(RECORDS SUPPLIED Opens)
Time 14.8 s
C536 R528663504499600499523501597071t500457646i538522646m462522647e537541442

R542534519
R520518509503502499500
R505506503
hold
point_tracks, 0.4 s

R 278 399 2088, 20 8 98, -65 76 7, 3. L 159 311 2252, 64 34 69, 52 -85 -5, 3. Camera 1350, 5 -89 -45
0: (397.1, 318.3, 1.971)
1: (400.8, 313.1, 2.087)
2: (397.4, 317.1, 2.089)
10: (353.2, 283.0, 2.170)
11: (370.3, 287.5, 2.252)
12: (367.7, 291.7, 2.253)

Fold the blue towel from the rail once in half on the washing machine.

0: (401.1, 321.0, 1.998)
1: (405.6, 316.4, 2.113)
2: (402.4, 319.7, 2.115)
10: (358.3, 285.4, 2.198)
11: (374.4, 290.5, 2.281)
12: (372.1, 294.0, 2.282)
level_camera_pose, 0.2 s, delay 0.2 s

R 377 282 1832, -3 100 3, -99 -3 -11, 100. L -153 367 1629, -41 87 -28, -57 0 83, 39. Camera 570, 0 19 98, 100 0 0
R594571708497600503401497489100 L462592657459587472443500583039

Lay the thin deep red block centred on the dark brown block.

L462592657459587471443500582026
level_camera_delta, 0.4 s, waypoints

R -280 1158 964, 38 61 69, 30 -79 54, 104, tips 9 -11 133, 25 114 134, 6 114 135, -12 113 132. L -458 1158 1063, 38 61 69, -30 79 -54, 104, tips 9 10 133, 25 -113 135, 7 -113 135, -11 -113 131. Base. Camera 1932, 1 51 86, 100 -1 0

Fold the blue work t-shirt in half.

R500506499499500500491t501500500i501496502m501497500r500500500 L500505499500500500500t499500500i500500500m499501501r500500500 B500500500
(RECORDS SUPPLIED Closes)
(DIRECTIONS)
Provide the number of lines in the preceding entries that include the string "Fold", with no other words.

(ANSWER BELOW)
2